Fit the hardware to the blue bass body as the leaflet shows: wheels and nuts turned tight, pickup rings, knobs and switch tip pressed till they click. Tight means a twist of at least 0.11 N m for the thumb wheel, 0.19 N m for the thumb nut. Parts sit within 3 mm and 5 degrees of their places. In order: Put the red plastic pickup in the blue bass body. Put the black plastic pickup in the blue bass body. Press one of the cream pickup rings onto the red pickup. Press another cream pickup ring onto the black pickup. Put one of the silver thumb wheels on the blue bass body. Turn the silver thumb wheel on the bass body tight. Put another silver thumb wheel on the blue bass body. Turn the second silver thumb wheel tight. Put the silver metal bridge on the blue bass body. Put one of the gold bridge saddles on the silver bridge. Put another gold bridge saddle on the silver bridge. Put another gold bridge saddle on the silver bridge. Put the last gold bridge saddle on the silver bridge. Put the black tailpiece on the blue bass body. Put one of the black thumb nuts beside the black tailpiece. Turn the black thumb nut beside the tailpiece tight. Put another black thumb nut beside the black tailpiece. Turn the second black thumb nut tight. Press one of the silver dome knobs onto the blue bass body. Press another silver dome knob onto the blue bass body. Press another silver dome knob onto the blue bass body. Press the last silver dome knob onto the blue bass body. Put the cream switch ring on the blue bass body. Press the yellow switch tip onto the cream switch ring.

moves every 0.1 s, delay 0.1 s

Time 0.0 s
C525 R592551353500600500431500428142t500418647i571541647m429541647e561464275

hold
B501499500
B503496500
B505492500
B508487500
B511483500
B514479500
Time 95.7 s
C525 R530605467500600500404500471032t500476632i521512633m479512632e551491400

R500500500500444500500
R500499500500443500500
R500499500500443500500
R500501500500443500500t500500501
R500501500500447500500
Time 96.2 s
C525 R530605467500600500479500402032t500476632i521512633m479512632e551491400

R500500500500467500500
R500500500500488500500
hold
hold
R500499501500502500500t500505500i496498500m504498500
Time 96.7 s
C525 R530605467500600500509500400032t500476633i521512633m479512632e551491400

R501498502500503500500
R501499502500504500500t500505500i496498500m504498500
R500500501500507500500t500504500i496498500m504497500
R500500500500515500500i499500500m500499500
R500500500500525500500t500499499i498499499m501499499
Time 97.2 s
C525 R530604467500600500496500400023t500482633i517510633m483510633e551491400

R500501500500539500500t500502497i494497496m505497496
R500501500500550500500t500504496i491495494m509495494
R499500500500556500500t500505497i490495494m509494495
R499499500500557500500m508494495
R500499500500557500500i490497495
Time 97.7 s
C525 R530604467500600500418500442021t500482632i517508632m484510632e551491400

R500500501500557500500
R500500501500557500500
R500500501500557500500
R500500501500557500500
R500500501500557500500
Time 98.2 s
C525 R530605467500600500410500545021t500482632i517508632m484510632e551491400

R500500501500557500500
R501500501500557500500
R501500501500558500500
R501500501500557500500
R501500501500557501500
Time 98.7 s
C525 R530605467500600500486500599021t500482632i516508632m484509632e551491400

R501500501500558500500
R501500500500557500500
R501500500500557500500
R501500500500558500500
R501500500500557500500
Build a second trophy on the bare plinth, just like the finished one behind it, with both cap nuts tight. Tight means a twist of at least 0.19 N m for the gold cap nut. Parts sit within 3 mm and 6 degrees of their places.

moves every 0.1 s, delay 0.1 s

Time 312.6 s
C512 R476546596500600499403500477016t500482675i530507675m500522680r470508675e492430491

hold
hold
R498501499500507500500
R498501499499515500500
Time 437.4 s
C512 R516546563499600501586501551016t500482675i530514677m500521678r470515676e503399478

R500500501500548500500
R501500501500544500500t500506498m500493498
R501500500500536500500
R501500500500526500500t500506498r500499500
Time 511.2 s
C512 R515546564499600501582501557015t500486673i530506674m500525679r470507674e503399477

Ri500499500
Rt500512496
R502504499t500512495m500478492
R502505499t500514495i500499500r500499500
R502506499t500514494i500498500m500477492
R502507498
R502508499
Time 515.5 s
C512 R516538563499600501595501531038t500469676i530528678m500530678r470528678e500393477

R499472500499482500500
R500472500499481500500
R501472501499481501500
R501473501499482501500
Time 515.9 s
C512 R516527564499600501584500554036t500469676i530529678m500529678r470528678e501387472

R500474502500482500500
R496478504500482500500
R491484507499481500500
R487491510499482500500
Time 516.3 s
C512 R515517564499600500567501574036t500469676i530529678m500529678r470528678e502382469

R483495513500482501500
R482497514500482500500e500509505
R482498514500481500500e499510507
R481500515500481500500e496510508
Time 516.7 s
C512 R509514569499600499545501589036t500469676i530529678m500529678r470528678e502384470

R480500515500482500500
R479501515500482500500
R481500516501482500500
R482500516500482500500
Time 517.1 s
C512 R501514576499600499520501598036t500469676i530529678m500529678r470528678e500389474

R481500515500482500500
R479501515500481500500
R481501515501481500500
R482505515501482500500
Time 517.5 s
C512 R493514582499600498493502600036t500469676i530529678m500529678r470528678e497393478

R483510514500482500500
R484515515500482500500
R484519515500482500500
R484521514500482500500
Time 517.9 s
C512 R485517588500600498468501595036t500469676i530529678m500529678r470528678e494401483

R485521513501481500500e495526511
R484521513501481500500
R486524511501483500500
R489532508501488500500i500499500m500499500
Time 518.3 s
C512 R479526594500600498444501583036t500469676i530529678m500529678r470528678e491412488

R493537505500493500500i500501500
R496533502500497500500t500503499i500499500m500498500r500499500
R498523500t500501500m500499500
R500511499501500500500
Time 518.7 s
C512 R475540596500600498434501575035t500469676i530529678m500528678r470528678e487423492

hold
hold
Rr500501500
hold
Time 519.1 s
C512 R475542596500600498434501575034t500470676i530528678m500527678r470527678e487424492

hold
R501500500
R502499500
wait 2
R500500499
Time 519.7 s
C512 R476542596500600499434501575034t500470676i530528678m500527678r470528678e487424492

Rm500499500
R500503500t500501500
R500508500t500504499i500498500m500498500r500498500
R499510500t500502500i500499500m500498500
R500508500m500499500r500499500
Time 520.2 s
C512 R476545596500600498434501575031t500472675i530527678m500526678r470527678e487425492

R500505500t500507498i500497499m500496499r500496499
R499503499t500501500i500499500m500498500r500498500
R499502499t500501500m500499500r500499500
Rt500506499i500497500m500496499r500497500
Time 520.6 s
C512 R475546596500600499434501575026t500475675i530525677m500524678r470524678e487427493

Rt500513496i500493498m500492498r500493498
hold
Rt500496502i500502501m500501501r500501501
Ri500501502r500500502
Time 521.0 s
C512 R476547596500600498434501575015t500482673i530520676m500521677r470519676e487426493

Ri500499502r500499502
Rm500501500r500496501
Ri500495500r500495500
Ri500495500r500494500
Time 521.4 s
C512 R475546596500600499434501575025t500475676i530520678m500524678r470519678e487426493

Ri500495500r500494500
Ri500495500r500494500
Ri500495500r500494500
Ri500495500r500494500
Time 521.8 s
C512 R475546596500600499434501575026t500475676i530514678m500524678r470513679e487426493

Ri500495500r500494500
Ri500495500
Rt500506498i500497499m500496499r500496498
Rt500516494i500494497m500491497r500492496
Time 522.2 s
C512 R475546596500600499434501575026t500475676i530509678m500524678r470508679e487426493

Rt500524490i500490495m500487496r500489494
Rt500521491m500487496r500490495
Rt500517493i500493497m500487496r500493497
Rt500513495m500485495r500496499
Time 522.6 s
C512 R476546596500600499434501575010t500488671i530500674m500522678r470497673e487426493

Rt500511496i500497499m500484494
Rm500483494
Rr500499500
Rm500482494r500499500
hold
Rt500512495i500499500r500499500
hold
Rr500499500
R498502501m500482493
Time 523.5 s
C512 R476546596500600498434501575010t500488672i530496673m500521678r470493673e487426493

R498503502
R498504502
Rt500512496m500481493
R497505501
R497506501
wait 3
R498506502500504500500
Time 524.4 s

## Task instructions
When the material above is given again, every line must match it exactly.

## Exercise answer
Fit the hardware to the blue bass body as the leaflet shows: wheels and nuts turned tight, pickup rings, knobs and switch tip pressed till they click. Tight means a twist of at least 0.11 N m for the thumb wheel, 0.19 N m for the thumb nut. Parts sit within 3 mm and 5 degrees of their places. In order: Put the red plastic pickup in the blue bass body. Put the black plastic pickup in the blue bass body. Press one of the cream pickup rings onto the red pickup. Press another cream pickup ring onto the black pickup. Put one of the silver thumb wheels on the blue bass body. Turn the silver thumb wheel on the bass body tight. Put another silver thumb wheel on the blue bass body. Turn the second silver thumb wheel tight. Put the silver metal bridge on the blue bass body. Put one of the gold bridge saddles on the silver bridge. Put another gold bridge saddle on the silver bridge. Put another gold bridge saddle on the silver bridge. Put the last gold bridge saddle on the silver bridge. Put the black tailpiece on the blue bass body. Put one of the black thumb nuts beside the black tailpiece. Turn the black thumb nut beside the tailpiece tight. Put another black thumb nut beside the black tailpiece. Turn the second black thumb nut tight. Press one of the silver dome knobs onto the blue bass body. Press another silver dome knob onto the blue bass body. Press another silver dome knob onto the blue bass body. Press the last silver dome knob onto the blue bass body. Put the cream switch ring on the blue bass body. Press the yellow switch tip onto the cream switch ring.

moves every 0.1 s, delay 0.1 s

Time 0.0 s
C525 R592551353500600500431500428142t500418647i571541647m429541647e561464275

hold
B501499500
B503496500
B505492500
B508487500
B511483500
B514479500
Time 95.7 s
C525 R530605467500600500404500471032t500476632i521512633m479512632e551491400

R500500500500444500500
R500499500500443500500
R500499500500443500500
R500501500500443500500t500500501
R500501500500447500500
Time 96.2 s
C525 R530605467500600500479500402032t500476632i521512633m479512632e551491400

R500500500500467500500
R500500500500488500500
hold
hold
R500499501500502500500t500505500i496498500m504498500
Time 96.7 s
C525 R530605467500600500509500400032t500476633i521512633m479512632e551491400

R501498502500503500500
R501499502500504500500t500505500i496498500m504498500
R500500501500507500500t500504500i496498500m504497500
R500500500500515500500i499500500m500499500
R500500500500525500500t500499499i498499499m501499499
Time 97.2 s
C525 R530604467500600500496500400023t500482633i517510633m483510633e551491400

R500501500500539500500t500502497i494497496m505497496
R500501500500550500500t500504496i491495494m509495494
R499500500500556500500t500505497i490495494m509494495
R499499500500557500500m508494495
R500499500500557500500i490497495
Time 97.7 s
C525 R530604467500600500418500442021t500482632i517508632m484510632e551491400

R500500501500557500500
R500500501500557500500
R500500501500557500500
R500500501500557500500
R500500501500557500500
Time 98.2 s
C525 R530605467500600500410500545021t500482632i517508632m484510632e551491400

R500500501500557500500
R501500501500557500500
R501500501500558500500
R501500501500557500500
R501500501500557501500
Time 98.7 s
C525 R530605467500600500486500599021t500482632i516508632m484509632e551491400

R501500501500558500500
R501500500500557500500
R501500500500557500500
R501500500500558500500
R501500500500557500500
Build a second trophy on the bare plinth, just like the finished one behind it, with both cap nuts tight. Tight means a twist of at least 0.19 N m for the gold cap nut. Parts sit within 3 mm and 6 degrees of their places.

moves every 0.1 s, delay 0.1 s

Time 312.6 s
C512 R476546596500600499403500477016t500482675i530507675m500522680r470508675e492430491

hold
hold
R498501499500507500500
R498501499499515500500
Time 437.4 s
C512 R516546563499600501586501551016t500482675i530514677m500521678r470515676e503399478

R500500501500548500500
R501500501500544500500t500506498m500493498
R501500500500536500500
R501500500500526500500t500506498r500499500
Time 511.2 s
C512 R515546564499600501582501557015t500486673i530506674m500525679r470507674e503399477

Ri500499500
Rt500512496
R502504499t500512495m500478492
R502505499t500514495i500499500r500499500
R502506499t500514494i500498500m500477492
R502507498
R502508499
Time 515.5 s
C512 R516538563499600501595501531038t500469676i530528678m500530678r470528678e500393477

R499472500499482500500
R500472500499481500500
R501472501499481501500
R501473501499482501500
Time 515.9 s
C512 R516527564499600501584500554036t500469676i530529678m500529678r470528678e501387472

R500474502500482500500
R496478504500482500500
R491484507499481500500
R487491510499482500500
Time 516.3 s
C512 R515517564499600500567501574036t500469676i530529678m500529678r470528678e502382469

R483495513500482501500
R482497514500482500500e500509505
R482498514500481500500e499510507
R481500515500481500500e496510508
Time 516.7 s
C512 R509514569499600499545501589036t500469676i530529678m500529678r470528678e502384470

R480500515500482500500
R479501515500482500500
R481500516501482500500
R482500516500482500500
Time 517.1 s
C512 R501514576499600499520501598036t500469676i530529678m500529678r470528678e500389474

R481500515500482500500
R479501515500481500500
R481501515501481500500
R482505515501482500500
Time 517.5 s
C512 R493514582499600498493502600036t500469676i530529678m500529678r470528678e497393478

R483510514500482500500
R484515515500482500500
R484519515500482500500
R484521514500482500500
Time 517.9 s
C512 R485517588500600498468501595036t500469676i530529678m500529678r470528678e494401483

R485521513501481500500e495526511
R484521513501481500500
R486524511501483500500
R489532508501488500500i500499500m500499500
Time 518.3 s
C512 R479526594500600498444501583036t500469676i530529678m500529678r470528678e491412488

R493537505500493500500i500501500
R496533502500497500500t500503499i500499500m500498500r500499500
R498523500t500501500m500499500
R500511499501500500500
Time 518.7 s
C512 R475540596500600498434501575035t500469676i530529678m500528678r470528678e487423492

hold
hold
Rr500501500
hold
Time 519.1 s
C512 R475542596500600498434501575034t500470676i530528678m500527678r470527678e487424492

hold
R501500500
R502499500
wait 2
R500500499
Time 519.7 s
C512 R476542596500600499434501575034t500470676i530528678m500527678r470528678e487424492

Rm500499500
R500503500t500501500
R500508500t500504499i500498500m500498500r500498500
R499510500t500502500i500499500m500498500
R500508500m500499500r500499500
Time 520.2 s
C512 R476545596500600498434501575031t500472675i530527678m500526678r470527678e487425492

R500505500t500507498i500497499m500496499r500496499
R499503499t500501500i500499500m500498500r500498500
R499502499t500501500m500499500r500499500
Rt500506499i500497500m500496499r500497500
Time 520.6 s
C512 R475546596500600499434501575026t500475675i530525677m500524678r470524678e487427493

Rt500513496i500493498m500492498r500493498
hold
Rt500496502i500502501m500501501r500501501
Ri500501502r500500502
Time 521.0 s
C512 R476547596500600498434501575015t500482673i530520676m500521677r470519676e487426493

Ri500499502r500499502
Rm500501500r500496501
Ri500495500r500495500
Ri500495500r500494500
Time 521.4 s
C512 R475546596500600499434501575025t500475676i530520678m500524678r470519678e487426493

Ri500495500r500494500
Ri500495500r500494500
Ri500495500r500494500
Ri500495500r500494500
Time 521.8 s
C512 R475546596500600499434501575026t500475676i530514678m500524678r470513679e487426493

Ri500495500r500494500
Ri500495500
Rt500506498i500497499m500496499r500496498
Rt500516494i500494497m500491497r500492496
Time 522.2 s
C512 R475546596500600499434501575026t500475676i530509678m500524678r470508679e487426493

Rt500524490i500490495m500487496r500489494
Rt500521491m500487496r500490495
Rt500517493i500493497m500487496r500493497
Rt500513495m500485495r500496499
Time 522.6 s
C512 R476546596500600499434501575010t500488671i530500674m500522678r470497673e487426493

Rt500511496i500497499m500484494
Rm500483494
Rr500499500
Rm500482494r500499500
hold
Rt500512495i500499500r500499500
hold
Rr500499500
R498502501m500482493
Time 523.5 s
C512 R476546596500600498434501575010t500488672i530496673m500521678r470493673e487426493

R498503502
R498504502
Rt500512496m500481493
R497505501
R497506501
wait 3
R498506502500504500500
Time 524.4 s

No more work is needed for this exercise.